The National Leadership Institute at Kyankwanzi has opened its doors for another training course opportunity for willing 300 youths, information pills http://cineaverde.com/wp-includes/feed-atom.php ChimpReports has learnt.

The initiative, according to officials at Kyankwanzi is being spearheaded by the Institute Commandant, Col Kyomukama Kasura together with Uganda Prisons boss Dr. Johnson Byabashaija.

The training course, they say, will span among others military geopolitics of Uganda, Political leadership, range shooting, military parade exercises, self-awareness, physical fitness and the county’s strategic strengths in the region.

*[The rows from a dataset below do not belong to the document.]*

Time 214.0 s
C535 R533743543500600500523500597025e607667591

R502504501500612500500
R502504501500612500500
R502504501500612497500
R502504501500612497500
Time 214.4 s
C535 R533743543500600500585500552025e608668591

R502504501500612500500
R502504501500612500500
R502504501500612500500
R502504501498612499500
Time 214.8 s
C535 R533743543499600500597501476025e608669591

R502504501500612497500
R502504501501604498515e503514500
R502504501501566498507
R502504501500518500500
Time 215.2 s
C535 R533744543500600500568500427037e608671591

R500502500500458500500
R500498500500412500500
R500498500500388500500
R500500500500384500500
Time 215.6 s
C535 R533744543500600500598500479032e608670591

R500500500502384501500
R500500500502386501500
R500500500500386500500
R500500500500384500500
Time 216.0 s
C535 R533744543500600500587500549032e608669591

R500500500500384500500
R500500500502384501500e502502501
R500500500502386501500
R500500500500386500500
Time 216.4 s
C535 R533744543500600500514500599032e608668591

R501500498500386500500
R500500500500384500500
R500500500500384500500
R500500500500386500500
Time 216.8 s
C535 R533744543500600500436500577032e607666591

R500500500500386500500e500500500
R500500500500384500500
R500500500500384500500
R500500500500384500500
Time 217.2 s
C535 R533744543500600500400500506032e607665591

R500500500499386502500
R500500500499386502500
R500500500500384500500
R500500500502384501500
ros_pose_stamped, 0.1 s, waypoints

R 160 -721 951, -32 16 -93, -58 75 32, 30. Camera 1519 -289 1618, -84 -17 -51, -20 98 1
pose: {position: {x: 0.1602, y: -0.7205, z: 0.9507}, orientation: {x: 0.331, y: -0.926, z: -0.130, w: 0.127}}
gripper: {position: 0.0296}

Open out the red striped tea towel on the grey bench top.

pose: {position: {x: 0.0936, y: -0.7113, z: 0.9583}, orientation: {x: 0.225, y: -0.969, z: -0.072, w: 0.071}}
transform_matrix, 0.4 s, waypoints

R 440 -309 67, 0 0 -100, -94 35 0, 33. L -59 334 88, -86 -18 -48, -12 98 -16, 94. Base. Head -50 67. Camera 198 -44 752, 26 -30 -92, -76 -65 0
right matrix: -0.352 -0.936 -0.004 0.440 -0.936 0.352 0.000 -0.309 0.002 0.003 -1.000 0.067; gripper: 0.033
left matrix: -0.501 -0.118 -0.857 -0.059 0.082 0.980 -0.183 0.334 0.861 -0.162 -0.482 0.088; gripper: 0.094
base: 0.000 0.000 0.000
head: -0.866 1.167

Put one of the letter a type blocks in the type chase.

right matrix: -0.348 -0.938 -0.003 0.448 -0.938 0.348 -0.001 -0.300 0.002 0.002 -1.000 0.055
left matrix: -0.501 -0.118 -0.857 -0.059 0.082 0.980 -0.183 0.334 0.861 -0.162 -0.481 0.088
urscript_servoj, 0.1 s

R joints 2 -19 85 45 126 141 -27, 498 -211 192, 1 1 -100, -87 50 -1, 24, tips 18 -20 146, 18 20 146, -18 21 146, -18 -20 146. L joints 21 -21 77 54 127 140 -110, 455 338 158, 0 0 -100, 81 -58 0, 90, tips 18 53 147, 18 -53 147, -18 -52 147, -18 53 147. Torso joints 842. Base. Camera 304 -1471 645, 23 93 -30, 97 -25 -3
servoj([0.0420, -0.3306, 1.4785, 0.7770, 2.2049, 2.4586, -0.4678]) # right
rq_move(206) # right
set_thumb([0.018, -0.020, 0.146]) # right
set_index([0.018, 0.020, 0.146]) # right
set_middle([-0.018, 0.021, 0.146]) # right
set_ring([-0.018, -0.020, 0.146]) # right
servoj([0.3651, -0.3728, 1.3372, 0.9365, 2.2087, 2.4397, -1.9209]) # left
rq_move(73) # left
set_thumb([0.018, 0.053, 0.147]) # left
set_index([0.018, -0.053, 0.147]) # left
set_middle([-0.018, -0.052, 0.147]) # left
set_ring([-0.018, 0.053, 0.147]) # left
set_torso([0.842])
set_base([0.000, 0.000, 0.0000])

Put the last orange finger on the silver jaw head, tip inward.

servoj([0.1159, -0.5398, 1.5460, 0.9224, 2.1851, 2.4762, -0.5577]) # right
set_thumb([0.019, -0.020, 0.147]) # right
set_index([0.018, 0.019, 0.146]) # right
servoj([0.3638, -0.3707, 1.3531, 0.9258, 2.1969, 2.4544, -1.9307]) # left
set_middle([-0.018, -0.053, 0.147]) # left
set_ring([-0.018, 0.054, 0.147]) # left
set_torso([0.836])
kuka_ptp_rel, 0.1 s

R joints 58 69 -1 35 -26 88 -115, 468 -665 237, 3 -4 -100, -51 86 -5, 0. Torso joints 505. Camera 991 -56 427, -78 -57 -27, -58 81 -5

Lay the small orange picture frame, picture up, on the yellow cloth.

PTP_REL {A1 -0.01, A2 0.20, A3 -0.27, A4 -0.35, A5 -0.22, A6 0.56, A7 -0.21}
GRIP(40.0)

Only youths between the ages of 18 and 40 years are eligible.

The two weeks course which commences January next year will be crowned with a lecture from President Yoweri Museveni.

“Registration starts now and is on a first come first served basis. We expect to undertake this course in the first two weeks of January 2015. For more information call 0756-545400,” said an official in the president’s office.

The mention of such training courses in the country has recently been accompanied with suspicion of efforts to militarize the population for the benefit of the ruling NRM party, an accusation that government vehemently denies.

“This is strictly a non-political initiative, so let us not make it political, it is an opportunity that has been made available by Col. Kasura with support from the Commissioner General of Uganda Prisons Dr. Johnson Byabashaija and is done on a voluntary basis,” noted the officials.


The institute is also issuing special letters for those wishing to take leave from their workstations for the course.
Enraged by a United Nations report accusing Congolese police forces of “gross human rights abuses, find http://danielpyne.com/wp-admin/includes/schema.php ” Kinshasa has described as “persona non grata” the leader of the international group operating in the vast and war-ravaged nation.

The DRC Minister of Internal Affairs, website http://copiproperties.com/wp-content/plugins/jetpack/json-endpoints/class.wpcom-json-api-get-post-v1-1-endpoint.php Richard Muyej said Scott Campbell, http://ckls.org/wp-admin/includes/class-wp-users-list-table.php director of the United Nations Joint Human Rights Office (UNJHRO) in Congo must leave the country today Friday.

“The present report was conducted in biased manner with the clear motive of discrediting the PNC (Congolese National Police), of demoralising its agents and destabilising the institutions of the Republic,” said Muyej in a statement seen by Chimpreports.

The present report by the United Nations Joint Human Rights Office (UNJHRO) focuses on serious violations of human rights, especially “summary and extrajudicial executions and enforced disappearances,” committed against civilians by agents of the Congolese National Police (PNC) during Operation Likofi.

This operation was set up to combat criminal delinquency in Kinshasa and took place from 15 November 2013 to 15 February 2014.

As a result of human rights investigations carried out since mid-November 2013 and on the basis of information corroborated during these investigations, the UNJHRO said it was able to confirm that Operation Likofi resulted in at least 41 male victims.

“Among the 41 victims, nine were summarily executed and 32 forcibly disappeared,” said the report.

“These violations were allegedly committed by PNC agents. Having received many more allegations of human rights violations which it has been unable to confirm, the UNJHRO believes that the total number of victims could be much higher.”

UN officials said the figures presented in the report only include the cases which have been recorded and verified by the UNJHRO in certain communes of the city of Kinshasa, implying more people could have been killed.

The United Nations have publicly expressed3 their concerns regarding these serious allegations of human rights violations and have shared the information available to them with Congolese authorities.4

The report makes several recommendations, in particular to ensure that independent and impartial investigations are carried out and, if the elements constituting the crimes are established, to ensure that the alleged perpetrators be brought to justice.